While the Calcutta hospital and NH had separate purchasing departments (the two hospitals were owned by different entities), there was enough communication between the two departments to increase their bargaining power. The hospitals enjoyed 30%–35% discounts on medical supplies, the largest cost component, since they (together with two smaller units also owned under the banner of AHF) [6] made up approximately 10% of the cardiac-care market in India. (See Exhibits 10 and 11 for the latest balance sheet and income statement of NH.)
In addition, NH embraced new technology as another way to reduce costs. Instead of performing chest X-rays with film that cost Rs. 50 and required processing, the hospital used digital X-rays that did not incur recurrent costs. The hospital had also implemented comprehensive hospital management software for its operations, which helped maintain minimum inventory and allowed quicker processing of tests—such advances were said to have increased the hospital’s efficiency, which in turn drove overall costs lower.

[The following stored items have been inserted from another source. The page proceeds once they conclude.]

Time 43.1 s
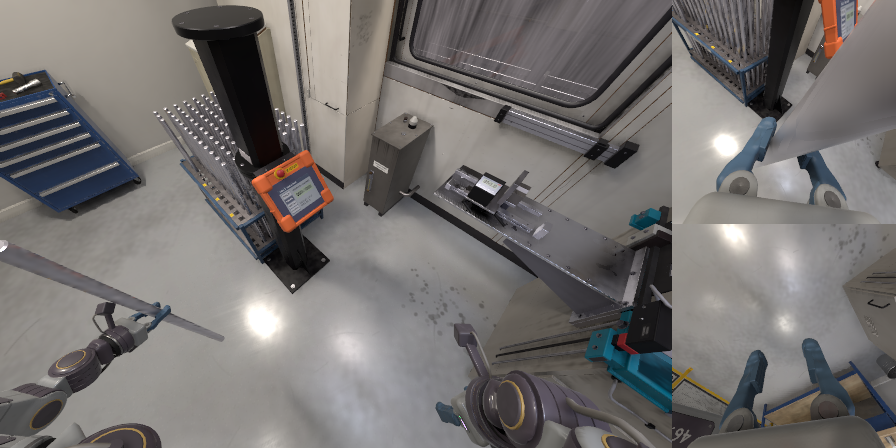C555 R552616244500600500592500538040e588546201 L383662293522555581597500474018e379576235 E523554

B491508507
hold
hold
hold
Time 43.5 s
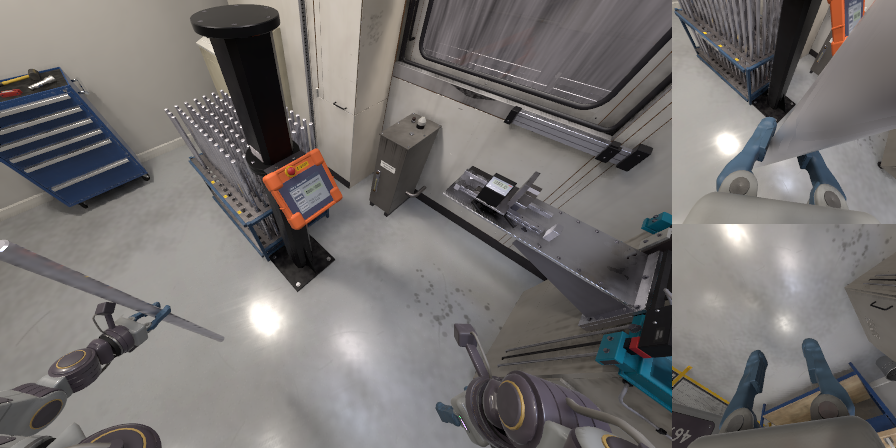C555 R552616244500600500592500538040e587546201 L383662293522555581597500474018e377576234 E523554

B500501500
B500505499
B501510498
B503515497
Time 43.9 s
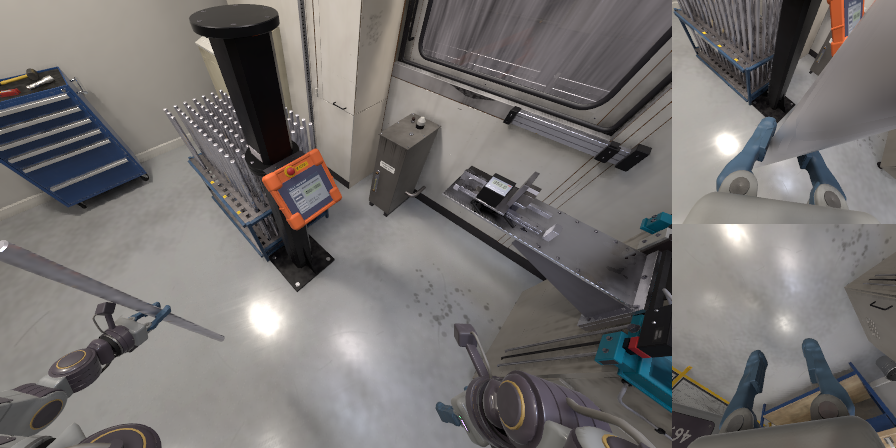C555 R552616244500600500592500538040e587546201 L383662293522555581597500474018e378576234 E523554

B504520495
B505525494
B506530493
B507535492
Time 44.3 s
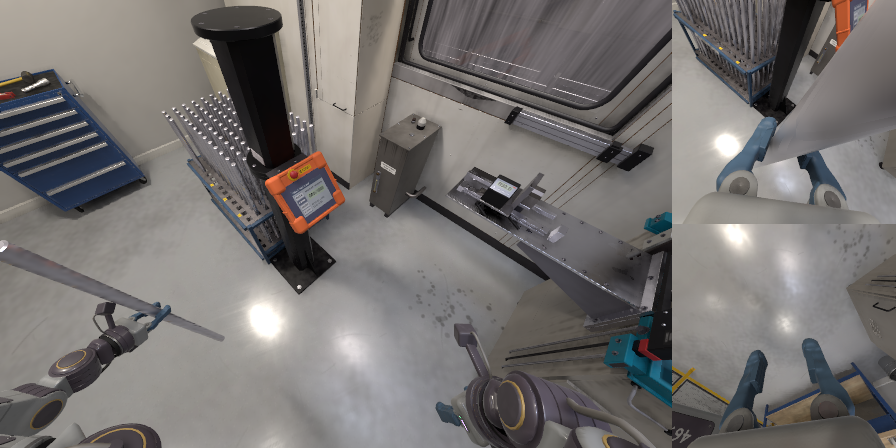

“The irony of health care in India is that while this country boasts world-class pharmaceutical companies that manufacture drugs for the developed world [e.g., Ranbaxy Laboratories Ltd; Dr. Reddy’s Lab Ltd., listed on the NYSE; and CIPLA], [7] the access of the Indian population to medicine is severely limited by high prices,” lamented Dr. Shetty. Approximately 10% of health-care costs in India were attributed to prescription drugs, compared with 11% in the U.S. “An Indian over the age of 60 [the retirement age in the country] could spend Rs. 2,000–3,000 a month on medicines alone, and this is a large sum for most,” added Dr. Shetty. At NH, the prescription drugs made up approximately 8%–10% of the cost of cardiac surgery.
[6] Chinmaya Hrudayalaya (CMH Hrudayalaya) and CSI Hrudayalaya were both coronary-care units in Bangalore managed by AHF.
[7] Established in 1935, CIPLA had focused on manufacturing high-quality yet affordable medication for the Indian market and exports to both developed and developing countries. In 1998, the company introduced a combination of AIDS drugs (called a “cocktail”) and stunned the European Commission medical meeting when they announced the sale of the cocktail for around US$800 per person per year (at that time, major pharmaceutical companies were selling AIDS drugs at approximately US$12,000 per person per year).